# Newton's laws

1. Jun 23, 2015

### J-dizzal

1. The problem statement, all variables and given/known data
An electron with a speed of 1.1 × 107 m/s moves horizontally into a region where a constant vertical force of 3.2 × 10-16 N acts on it. The mass of the electron is 9.11 × 10-31 kg. Determine the vertical distance the electron is deflected during the time it has moved 34 mm horizontally.

2. Relevant equations
F=ma

3. The attempt at a solution

2. Jun 23, 2015

### Matternot

Try starting by using your "relevant equation"?

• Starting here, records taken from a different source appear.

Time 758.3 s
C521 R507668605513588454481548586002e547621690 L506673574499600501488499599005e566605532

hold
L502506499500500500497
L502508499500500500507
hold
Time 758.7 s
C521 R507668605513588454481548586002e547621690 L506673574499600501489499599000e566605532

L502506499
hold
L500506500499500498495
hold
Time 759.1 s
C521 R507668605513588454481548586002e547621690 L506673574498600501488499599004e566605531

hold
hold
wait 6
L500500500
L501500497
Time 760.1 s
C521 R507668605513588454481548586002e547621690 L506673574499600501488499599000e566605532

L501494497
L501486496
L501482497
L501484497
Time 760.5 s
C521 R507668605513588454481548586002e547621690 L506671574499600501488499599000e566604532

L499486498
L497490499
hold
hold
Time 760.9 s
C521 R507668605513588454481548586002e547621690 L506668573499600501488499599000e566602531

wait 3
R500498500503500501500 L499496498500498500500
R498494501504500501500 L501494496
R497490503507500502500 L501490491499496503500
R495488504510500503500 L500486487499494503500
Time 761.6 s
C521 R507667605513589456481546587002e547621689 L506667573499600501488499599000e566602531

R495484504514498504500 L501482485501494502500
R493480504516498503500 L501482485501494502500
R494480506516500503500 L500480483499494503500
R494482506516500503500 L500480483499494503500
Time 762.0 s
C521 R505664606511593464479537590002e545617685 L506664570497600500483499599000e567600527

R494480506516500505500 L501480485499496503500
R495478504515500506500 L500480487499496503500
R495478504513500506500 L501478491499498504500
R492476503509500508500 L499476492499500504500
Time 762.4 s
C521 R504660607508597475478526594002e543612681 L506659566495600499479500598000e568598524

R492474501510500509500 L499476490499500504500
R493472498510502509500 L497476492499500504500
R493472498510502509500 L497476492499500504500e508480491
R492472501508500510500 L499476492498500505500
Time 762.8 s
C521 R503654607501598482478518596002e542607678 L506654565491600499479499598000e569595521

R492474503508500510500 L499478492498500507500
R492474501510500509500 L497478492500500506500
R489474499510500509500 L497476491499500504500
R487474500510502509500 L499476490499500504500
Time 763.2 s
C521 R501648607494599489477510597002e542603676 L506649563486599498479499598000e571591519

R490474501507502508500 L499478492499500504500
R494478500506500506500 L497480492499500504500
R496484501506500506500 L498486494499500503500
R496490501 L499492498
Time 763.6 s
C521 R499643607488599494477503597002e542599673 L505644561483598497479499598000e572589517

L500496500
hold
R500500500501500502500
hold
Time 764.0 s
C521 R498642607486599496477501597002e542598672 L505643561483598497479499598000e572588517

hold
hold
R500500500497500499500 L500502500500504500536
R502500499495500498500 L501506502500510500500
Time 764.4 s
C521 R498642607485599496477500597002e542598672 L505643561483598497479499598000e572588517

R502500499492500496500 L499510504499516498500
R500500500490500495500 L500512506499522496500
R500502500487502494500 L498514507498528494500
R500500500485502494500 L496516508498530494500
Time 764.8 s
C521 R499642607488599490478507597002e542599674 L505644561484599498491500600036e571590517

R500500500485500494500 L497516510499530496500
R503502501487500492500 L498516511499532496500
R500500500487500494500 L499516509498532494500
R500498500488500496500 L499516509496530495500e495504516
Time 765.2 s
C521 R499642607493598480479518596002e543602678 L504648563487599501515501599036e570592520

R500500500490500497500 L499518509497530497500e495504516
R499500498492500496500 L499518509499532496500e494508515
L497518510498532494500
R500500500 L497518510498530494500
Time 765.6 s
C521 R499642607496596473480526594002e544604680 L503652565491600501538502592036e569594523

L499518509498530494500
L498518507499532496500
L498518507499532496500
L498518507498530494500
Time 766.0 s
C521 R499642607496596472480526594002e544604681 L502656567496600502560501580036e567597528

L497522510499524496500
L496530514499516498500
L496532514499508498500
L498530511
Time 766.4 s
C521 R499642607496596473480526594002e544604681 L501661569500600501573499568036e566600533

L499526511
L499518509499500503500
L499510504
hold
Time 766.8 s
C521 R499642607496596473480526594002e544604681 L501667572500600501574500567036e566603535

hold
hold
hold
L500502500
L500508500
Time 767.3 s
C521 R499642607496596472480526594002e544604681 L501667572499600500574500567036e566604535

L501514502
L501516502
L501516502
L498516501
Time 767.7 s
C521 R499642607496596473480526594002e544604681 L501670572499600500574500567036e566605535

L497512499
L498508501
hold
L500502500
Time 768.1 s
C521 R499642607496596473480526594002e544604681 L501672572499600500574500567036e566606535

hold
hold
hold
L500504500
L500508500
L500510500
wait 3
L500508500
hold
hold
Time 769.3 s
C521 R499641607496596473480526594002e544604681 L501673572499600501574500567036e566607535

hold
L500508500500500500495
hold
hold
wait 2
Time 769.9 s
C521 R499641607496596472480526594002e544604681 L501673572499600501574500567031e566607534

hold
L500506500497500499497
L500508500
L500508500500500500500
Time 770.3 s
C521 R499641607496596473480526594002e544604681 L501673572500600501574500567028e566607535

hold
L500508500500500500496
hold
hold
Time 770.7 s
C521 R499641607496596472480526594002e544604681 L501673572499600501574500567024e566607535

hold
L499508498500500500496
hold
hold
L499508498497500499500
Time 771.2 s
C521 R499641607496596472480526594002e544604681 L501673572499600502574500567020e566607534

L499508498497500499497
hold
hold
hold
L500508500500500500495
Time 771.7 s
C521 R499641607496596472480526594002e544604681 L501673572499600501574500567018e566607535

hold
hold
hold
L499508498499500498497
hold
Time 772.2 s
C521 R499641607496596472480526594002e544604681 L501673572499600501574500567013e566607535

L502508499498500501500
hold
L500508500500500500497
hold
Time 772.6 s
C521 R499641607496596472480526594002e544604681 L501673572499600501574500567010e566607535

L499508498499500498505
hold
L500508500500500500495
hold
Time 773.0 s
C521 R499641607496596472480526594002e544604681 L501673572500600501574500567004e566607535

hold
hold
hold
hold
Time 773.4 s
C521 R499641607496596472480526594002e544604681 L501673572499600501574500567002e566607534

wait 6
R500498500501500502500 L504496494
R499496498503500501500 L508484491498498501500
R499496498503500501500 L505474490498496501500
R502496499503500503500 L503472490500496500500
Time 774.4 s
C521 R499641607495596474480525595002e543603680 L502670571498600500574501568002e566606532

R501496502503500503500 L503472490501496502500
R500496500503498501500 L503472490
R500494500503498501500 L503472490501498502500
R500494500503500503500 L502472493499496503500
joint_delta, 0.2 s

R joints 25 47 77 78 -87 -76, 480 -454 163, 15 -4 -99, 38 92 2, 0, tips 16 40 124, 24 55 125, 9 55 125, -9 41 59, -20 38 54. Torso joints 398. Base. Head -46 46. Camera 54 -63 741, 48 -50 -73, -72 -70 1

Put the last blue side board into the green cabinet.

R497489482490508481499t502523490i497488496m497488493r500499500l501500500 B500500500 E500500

When calculating the distance travelled, what information do we need to calculate initially?

3. Jun 23, 2015

### J-dizzal

distance = vt?

4. Jun 23, 2015

### Matternot

That's not a bad idea. We will need that equation. The problem is the velocity isn't constant because there is a force. How do we calculate the time it is travelling for though? The time it's travelling for is important.

Last edited: Jun 23, 2015
5. Jun 23, 2015

### J-dizzal

v = v0 + at and solve for t? this eqate to zero, nevermind

6. Jun 23, 2015

### Matternot

It's very important to treat the vertical and horizontal velocities separately. The vertical force does not affect the horizontal speed. The horizontal speed does not affect the vertical speed. Maybe try using $s=vt$?

7. Jun 23, 2015

### J-dizzal

would i use a motion equation(constant accerleration)?

8. Jun 23, 2015

### Matternot

Yeah, The motion equation for constant acceleration sounds like a really good idea to describe the vertical motion. The problem is we need to calculate the time it is travelling for to use that. The horizontal motion might help us here.

9. Jun 23, 2015

### J-dizzal

I dont see how a vertical force would'nt affect the horizontal speed. for example if the vertical force was enough to change the direction of the particle to a vertical path then its horizontal speed would be zero. and the horizontal speed would be changing all the way.

10. Jun 23, 2015

### Matternot

But what if the force can never be strong enough to change the direction of the particle to a vertical path? What if the horizontal speed can never be zero under the influence of this vertical force?

11. Jun 23, 2015

### J-dizzal

well then the vertical force is not strong enough, but even a very small vertical force acting on a horizontal particle would accelerate the particle vertically therefore changing its horizontal velocity. the speed of particle would not change, just the horizontal velocity dependent on its angle with respect to horizontal.

12. Jun 23, 2015

### J-dizzal

so, distance = vt and solving for t would not work yet because the time isnt known. and distance is not known

13. Jun 23, 2015

### Matternot

Why is the speed of the particle constant?

14. Jun 23, 2015

### J-dizzal

speed is constant assuming this is in a vacuum, sorry should of noted that

15. Jun 23, 2015

### Matternot

This will make sense when the separation of x and y directions makes sense. I think we should postpone this until that is understood.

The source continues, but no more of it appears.